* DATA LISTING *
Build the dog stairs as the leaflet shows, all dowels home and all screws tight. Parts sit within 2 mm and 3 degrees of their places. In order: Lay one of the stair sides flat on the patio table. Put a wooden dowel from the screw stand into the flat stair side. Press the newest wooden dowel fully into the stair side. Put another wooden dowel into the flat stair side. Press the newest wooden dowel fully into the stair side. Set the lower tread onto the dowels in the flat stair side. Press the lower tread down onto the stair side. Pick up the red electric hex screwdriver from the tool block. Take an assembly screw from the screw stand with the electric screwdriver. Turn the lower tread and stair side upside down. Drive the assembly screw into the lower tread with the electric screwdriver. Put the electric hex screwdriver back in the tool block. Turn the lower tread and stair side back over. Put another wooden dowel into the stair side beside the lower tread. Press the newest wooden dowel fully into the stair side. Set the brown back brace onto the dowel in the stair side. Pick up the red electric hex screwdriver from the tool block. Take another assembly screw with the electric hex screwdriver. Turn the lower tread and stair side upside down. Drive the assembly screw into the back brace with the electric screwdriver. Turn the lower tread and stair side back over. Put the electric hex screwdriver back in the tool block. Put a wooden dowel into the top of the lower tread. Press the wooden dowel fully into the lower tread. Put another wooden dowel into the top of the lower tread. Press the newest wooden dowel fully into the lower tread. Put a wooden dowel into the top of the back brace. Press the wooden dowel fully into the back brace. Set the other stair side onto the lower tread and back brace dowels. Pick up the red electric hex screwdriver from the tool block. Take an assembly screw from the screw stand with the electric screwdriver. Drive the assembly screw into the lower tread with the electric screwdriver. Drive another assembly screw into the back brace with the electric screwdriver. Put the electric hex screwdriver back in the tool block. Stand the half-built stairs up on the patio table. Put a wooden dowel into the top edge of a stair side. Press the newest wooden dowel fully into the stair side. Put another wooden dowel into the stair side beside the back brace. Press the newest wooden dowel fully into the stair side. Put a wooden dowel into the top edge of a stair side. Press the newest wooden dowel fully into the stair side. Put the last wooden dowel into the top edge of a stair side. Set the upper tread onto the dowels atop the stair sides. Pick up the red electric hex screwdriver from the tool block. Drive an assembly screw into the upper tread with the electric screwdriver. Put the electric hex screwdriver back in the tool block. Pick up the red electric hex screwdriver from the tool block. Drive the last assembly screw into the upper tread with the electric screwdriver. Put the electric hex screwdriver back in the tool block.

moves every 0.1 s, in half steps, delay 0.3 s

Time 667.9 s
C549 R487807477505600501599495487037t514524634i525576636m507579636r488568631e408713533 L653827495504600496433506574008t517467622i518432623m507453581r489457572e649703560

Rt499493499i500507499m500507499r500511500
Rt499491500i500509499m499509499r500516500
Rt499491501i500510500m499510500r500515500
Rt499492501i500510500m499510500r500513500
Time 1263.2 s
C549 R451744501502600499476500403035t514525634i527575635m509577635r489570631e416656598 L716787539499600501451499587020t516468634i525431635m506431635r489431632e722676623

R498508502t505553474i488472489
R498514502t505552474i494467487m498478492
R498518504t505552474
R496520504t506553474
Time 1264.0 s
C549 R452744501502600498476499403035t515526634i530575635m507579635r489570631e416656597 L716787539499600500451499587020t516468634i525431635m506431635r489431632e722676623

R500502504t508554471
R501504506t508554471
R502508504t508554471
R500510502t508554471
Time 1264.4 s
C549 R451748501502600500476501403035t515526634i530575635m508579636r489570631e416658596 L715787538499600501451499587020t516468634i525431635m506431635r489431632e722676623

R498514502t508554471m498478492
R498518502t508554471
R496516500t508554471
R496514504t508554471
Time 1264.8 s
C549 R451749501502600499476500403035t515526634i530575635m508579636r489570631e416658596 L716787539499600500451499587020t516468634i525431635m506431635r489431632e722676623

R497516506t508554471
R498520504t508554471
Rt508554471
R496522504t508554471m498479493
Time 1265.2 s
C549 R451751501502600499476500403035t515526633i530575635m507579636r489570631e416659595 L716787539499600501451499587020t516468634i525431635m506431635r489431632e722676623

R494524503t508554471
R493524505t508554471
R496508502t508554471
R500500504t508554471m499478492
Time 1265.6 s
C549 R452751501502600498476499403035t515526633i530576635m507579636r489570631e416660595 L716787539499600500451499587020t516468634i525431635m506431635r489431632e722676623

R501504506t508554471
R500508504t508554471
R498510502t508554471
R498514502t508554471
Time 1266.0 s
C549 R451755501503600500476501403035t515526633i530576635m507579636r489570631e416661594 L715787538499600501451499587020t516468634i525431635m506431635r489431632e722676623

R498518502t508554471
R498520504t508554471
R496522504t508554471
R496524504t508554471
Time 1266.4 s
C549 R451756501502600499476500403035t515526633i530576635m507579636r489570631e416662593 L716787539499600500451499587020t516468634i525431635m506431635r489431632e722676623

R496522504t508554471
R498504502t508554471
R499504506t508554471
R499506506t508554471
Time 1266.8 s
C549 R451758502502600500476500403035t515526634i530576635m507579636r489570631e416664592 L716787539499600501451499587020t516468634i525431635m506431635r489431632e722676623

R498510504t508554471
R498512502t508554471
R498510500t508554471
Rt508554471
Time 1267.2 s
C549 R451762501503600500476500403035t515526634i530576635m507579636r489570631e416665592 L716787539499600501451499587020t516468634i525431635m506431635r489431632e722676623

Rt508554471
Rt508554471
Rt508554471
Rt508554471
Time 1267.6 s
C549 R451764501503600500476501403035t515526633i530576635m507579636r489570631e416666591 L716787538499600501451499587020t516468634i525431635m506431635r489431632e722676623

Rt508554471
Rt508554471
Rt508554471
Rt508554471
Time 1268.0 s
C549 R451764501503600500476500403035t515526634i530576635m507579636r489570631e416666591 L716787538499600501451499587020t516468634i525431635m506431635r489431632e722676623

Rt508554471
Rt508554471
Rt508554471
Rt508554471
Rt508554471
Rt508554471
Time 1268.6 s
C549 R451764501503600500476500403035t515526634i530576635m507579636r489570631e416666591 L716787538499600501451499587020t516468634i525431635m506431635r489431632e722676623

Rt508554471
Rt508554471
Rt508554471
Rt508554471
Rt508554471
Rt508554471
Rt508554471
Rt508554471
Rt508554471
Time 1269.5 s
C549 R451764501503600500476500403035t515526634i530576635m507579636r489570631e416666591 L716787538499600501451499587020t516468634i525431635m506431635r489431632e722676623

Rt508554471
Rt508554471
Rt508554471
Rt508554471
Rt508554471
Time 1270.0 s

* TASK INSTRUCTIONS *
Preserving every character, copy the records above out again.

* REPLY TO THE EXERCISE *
Build the dog stairs as the leaflet shows, all dowels home and all screws tight. Parts sit within 2 mm and 3 degrees of their places. In order: Lay one of the stair sides flat on the patio table. Put a wooden dowel from the screw stand into the flat stair side. Press the newest wooden dowel fully into the stair side. Put another wooden dowel into the flat stair side. Press the newest wooden dowel fully into the stair side. Set the lower tread onto the dowels in the flat stair side. Press the lower tread down onto the stair side. Pick up the red electric hex screwdriver from the tool block. Take an assembly screw from the screw stand with the electric screwdriver. Turn the lower tread and stair side upside down. Drive the assembly screw into the lower tread with the electric screwdriver. Put the electric hex screwdriver back in the tool block. Turn the lower tread and stair side back over. Put another wooden dowel into the stair side beside the lower tread. Press the newest wooden dowel fully into the stair side. Set the brown back brace onto the dowel in the stair side. Pick up the red electric hex screwdriver from the tool block. Take another assembly screw with the electric hex screwdriver. Turn the lower tread and stair side upside down. Drive the assembly screw into the back brace with the electric screwdriver. Turn the lower tread and stair side back over. Put the electric hex screwdriver back in the tool block. Put a wooden dowel into the top of the lower tread. Press the wooden dowel fully into the lower tread. Put another wooden dowel into the top of the lower tread. Press the newest wooden dowel fully into the lower tread. Put a wooden dowel into the top of the back brace. Press the wooden dowel fully into the back brace. Set the other stair side onto the lower tread and back brace dowels. Pick up the red electric hex screwdriver from the tool block. Take an assembly screw from the screw stand with the electric screwdriver. Drive the assembly screw into the lower tread with the electric screwdriver. Drive another assembly screw into the back brace with the electric screwdriver. Put the electric hex screwdriver back in the tool block. Stand the half-built stairs up on the patio table. Put a wooden dowel into the top edge of a stair side. Press the newest wooden dowel fully into the stair side. Put another wooden dowel into the stair side beside the back brace. Press the newest wooden dowel fully into the stair side. Put a wooden dowel into the top edge of a stair side. Press the newest wooden dowel fully into the stair side. Put the last wooden dowel into the top edge of a stair side. Set the upper tread onto the dowels atop the stair sides. Pick up the red electric hex screwdriver from the tool block. Drive an assembly screw into the upper tread with the electric screwdriver. Put the electric hex screwdriver back in the tool block. Pick up the red electric hex screwdriver from the tool block. Drive the last assembly screw into the upper tread with the electric screwdriver. Put the electric hex screwdriver back in the tool block.

moves every 0.1 s, in half steps, delay 0.3 s

Time 667.9 s
C549 R487807477505600501599495487037t514524634i525576636m507579636r488568631e408713533 L653827495504600496433506574008t517467622i518432623m507453581r489457572e649703560

Rt499493499i500507499m500507499r500511500
Rt499491500i500509499m499509499r500516500
Rt499491501i500510500m499510500r500515500
Rt499492501i500510500m499510500r500513500
Time 1263.2 s
C549 R451744501502600499476500403035t514525634i527575635m509577635r489570631e416656598 L716787539499600501451499587020t516468634i525431635m506431635r489431632e722676623

R498508502t505553474i488472489
R498514502t505552474i494467487m498478492
R498518504t505552474
R496520504t506553474
Time 1264.0 s
C549 R452744501502600498476499403035t515526634i530575635m507579635r489570631e416656597 L716787539499600500451499587020t516468634i525431635m506431635r489431632e722676623

R500502504t508554471
R501504506t508554471
R502508504t508554471
R500510502t508554471
Time 1264.4 s
C549 R451748501502600500476501403035t515526634i530575635m508579636r489570631e416658596 L715787538499600501451499587020t516468634i525431635m506431635r489431632e722676623

R498514502t508554471m498478492
R498518502t508554471
R496516500t508554471
R496514504t508554471
Time 1264.8 s
C549 R451749501502600499476500403035t515526634i530575635m508579636r489570631e416658596 L716787539499600500451499587020t516468634i525431635m506431635r489431632e722676623

R497516506t508554471
R498520504t508554471
Rt508554471
R496522504t508554471m498479493
Time 1265.2 s
C549 R451751501502600499476500403035t515526633i530575635m507579636r489570631e416659595 L716787539499600501451499587020t516468634i525431635m506431635r489431632e722676623

R494524503t508554471
R493524505t508554471
R496508502t508554471
R500500504t508554471m499478492
Time 1265.6 s
C549 R452751501502600498476499403035t515526633i530576635m507579636r489570631e416660595 L716787539499600500451499587020t516468634i525431635m506431635r489431632e722676623

R501504506t508554471
R500508504t508554471
R498510502t508554471
R498514502t508554471
Time 1266.0 s
C549 R451755501503600500476501403035t515526633i530576635m507579636r489570631e416661594 L715787538499600501451499587020t516468634i525431635m506431635r489431632e722676623

R498518502t508554471
R498520504t508554471
R496522504t508554471
R496524504t508554471
Time 1266.4 s
C549 R451756501502600499476500403035t515526633i530576635m507579636r489570631e416662593 L716787539499600500451499587020t516468634i525431635m506431635r489431632e722676623

R496522504t508554471
R498504502t508554471
R499504506t508554471
R499506506t508554471
Time 1266.8 s
C549 R451758502502600500476500403035t515526634i530576635m507579636r489570631e416664592 L716787539499600501451499587020t516468634i525431635m506431635r489431632e722676623

R498510504t508554471
R498512502t508554471
R498510500t508554471
Rt508554471
Time 1267.2 s
C549 R451762501503600500476500403035t515526634i530576635m507579636r489570631e416665592 L716787539499600501451499587020t516468634i525431635m506431635r489431632e722676623

Rt508554471
Rt508554471
Rt508554471
Rt508554471
Time 1267.6 s
C549 R451764501503600500476501403035t515526633i530576635m507579636r489570631e416666591 L716787538499600501451499587020t516468634i525431635m506431635r489431632e722676623

Rt508554471
Rt508554471
Rt508554471
Rt508554471
Time 1268.0 s
C549 R451764501503600500476500403035t515526634i530576635m507579636r489570631e416666591 L716787538499600501451499587020t516468634i525431635m506431635r489431632e722676623

Rt508554471
Rt508554471
Rt508554471
Rt508554471
Rt508554471
Rt508554471
Time 1268.6 s
C549 R451764501503600500476500403035t515526634i530576635m507579636r489570631e416666591 L716787538499600501451499587020t516468634i525431635m506431635r489431632e722676623

Rt508554471
Rt508554471
Rt508554471
Rt508554471
Rt508554471
Rt508554471
Rt508554471
Rt508554471
Rt508554471
Time 1269.5 s
C549 R451764501503600500476500403035t515526634i530576635m507579636r489570631e416666591 L716787538499600501451499587020t516468634i525431635m506431635r489431632e722676623

Rt508554471
Rt508554471
Rt508554471
Rt508554471
Rt508554471
Time 1270.0 s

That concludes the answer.